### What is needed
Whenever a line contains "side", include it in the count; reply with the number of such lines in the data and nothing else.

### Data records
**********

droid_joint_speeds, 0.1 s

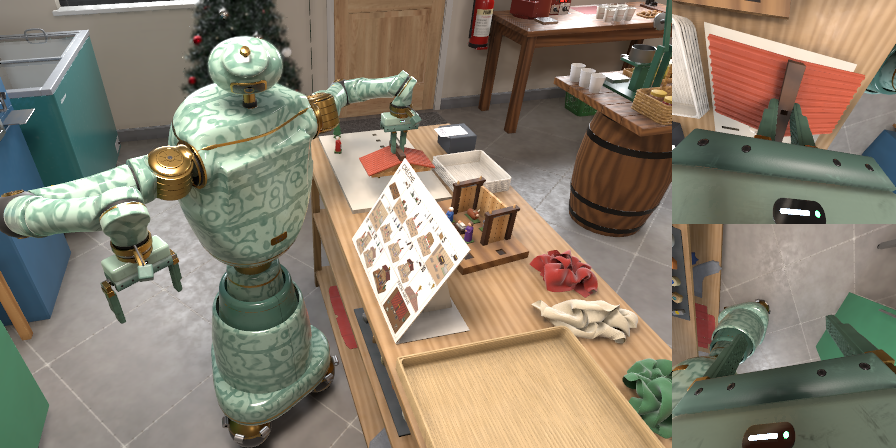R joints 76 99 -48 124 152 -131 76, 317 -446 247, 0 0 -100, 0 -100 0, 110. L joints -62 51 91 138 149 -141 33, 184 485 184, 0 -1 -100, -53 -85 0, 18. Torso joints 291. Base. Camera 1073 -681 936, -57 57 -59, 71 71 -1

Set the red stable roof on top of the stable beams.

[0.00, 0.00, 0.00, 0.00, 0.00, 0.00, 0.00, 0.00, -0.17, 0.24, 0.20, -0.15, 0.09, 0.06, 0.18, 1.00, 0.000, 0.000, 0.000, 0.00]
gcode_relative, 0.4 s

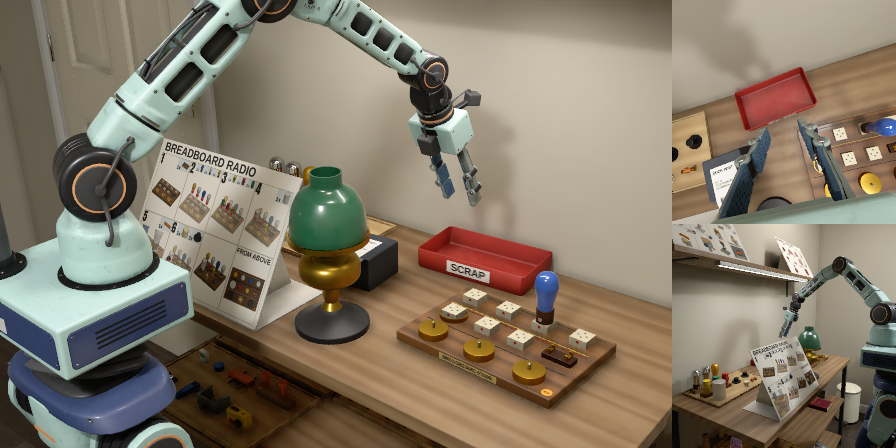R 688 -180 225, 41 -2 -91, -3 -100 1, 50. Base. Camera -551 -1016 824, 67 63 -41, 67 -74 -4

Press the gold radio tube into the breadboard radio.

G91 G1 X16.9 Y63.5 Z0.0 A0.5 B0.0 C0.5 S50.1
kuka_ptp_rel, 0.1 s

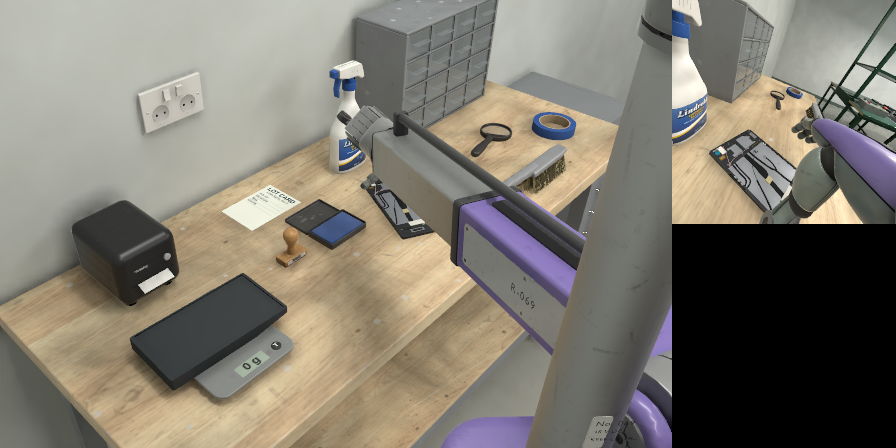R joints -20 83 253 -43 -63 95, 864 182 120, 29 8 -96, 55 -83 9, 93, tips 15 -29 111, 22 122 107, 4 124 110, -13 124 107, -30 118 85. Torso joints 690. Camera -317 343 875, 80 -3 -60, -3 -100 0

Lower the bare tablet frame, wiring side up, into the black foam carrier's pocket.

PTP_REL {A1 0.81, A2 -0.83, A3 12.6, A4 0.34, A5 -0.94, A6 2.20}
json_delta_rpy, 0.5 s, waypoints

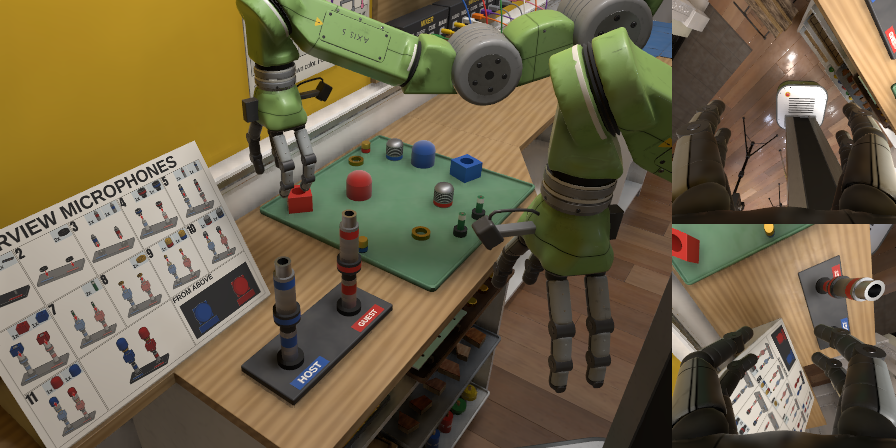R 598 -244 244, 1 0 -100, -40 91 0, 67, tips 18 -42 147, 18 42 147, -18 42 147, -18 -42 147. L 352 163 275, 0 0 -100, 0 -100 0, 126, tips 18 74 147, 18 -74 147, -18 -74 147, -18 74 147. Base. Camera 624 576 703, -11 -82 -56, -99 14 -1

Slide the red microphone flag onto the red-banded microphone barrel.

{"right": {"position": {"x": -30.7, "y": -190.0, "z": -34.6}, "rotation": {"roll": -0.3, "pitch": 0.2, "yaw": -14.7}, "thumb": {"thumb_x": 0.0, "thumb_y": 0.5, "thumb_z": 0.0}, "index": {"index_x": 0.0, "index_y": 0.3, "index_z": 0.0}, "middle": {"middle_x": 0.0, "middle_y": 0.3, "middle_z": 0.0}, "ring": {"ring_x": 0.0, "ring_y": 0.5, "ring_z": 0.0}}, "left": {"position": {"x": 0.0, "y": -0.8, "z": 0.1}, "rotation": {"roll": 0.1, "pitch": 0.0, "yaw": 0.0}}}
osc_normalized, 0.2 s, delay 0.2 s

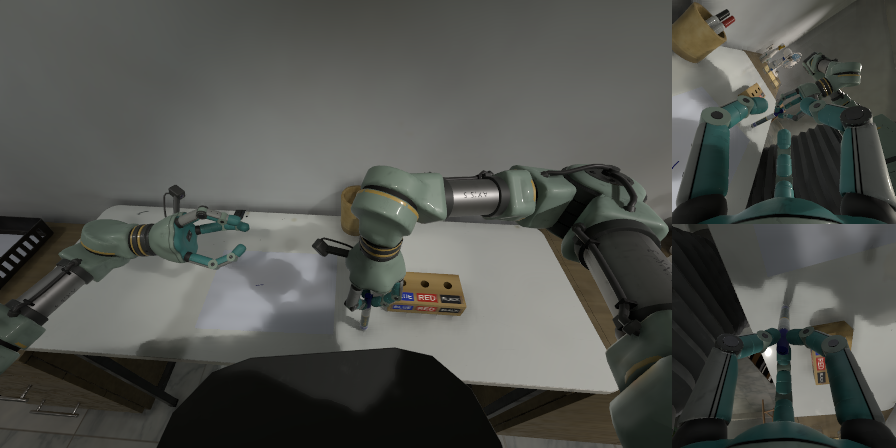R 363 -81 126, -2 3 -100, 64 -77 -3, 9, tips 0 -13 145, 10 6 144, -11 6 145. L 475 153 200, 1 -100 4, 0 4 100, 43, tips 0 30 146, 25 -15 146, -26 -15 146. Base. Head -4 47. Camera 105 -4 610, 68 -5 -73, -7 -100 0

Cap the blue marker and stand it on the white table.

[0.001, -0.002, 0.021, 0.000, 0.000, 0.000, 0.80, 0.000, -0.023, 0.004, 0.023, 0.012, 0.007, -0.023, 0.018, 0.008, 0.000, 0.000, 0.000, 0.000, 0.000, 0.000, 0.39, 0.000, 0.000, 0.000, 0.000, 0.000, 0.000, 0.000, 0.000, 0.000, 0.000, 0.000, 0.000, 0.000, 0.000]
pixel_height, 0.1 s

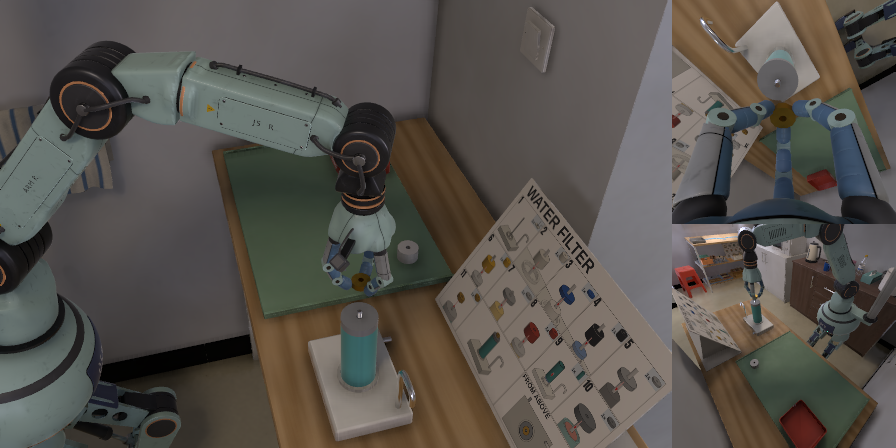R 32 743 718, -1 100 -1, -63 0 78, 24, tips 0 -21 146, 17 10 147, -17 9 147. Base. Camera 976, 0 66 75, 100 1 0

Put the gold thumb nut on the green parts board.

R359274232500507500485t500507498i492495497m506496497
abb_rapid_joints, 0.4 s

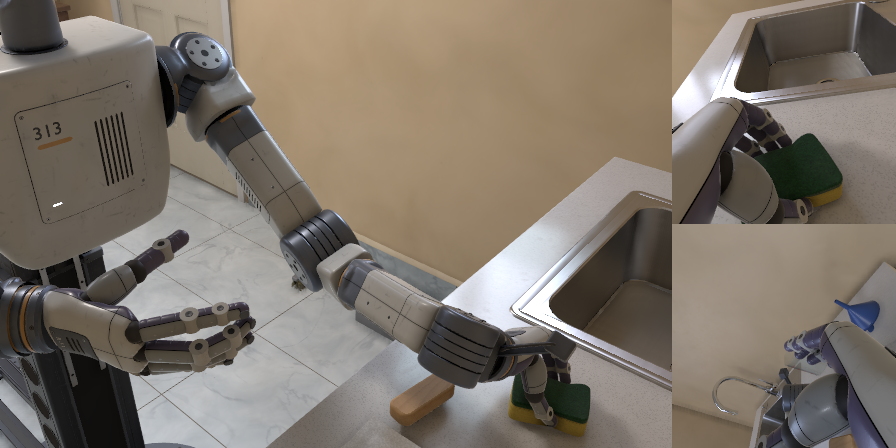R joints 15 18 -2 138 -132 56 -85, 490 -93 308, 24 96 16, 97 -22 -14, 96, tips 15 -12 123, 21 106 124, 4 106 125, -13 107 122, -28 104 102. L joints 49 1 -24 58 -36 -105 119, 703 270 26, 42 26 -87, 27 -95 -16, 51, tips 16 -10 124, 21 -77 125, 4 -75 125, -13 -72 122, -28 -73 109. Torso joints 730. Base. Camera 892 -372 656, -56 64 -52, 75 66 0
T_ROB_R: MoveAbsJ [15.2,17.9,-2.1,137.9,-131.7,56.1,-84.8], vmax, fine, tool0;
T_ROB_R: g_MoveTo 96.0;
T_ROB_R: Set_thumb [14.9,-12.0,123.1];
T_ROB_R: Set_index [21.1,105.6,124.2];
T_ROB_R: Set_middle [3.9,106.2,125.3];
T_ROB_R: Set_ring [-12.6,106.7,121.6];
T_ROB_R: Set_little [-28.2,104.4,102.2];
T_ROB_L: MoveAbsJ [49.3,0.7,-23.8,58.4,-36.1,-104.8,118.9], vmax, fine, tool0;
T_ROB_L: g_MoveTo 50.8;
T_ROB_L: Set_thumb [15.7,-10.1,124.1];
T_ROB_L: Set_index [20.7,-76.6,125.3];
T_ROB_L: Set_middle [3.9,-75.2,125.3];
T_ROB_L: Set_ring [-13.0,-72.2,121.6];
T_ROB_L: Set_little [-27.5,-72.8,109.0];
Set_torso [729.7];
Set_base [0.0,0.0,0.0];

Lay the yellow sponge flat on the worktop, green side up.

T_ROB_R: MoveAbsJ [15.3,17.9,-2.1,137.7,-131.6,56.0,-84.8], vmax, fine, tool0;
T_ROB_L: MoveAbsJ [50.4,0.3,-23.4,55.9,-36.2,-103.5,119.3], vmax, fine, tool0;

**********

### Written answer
2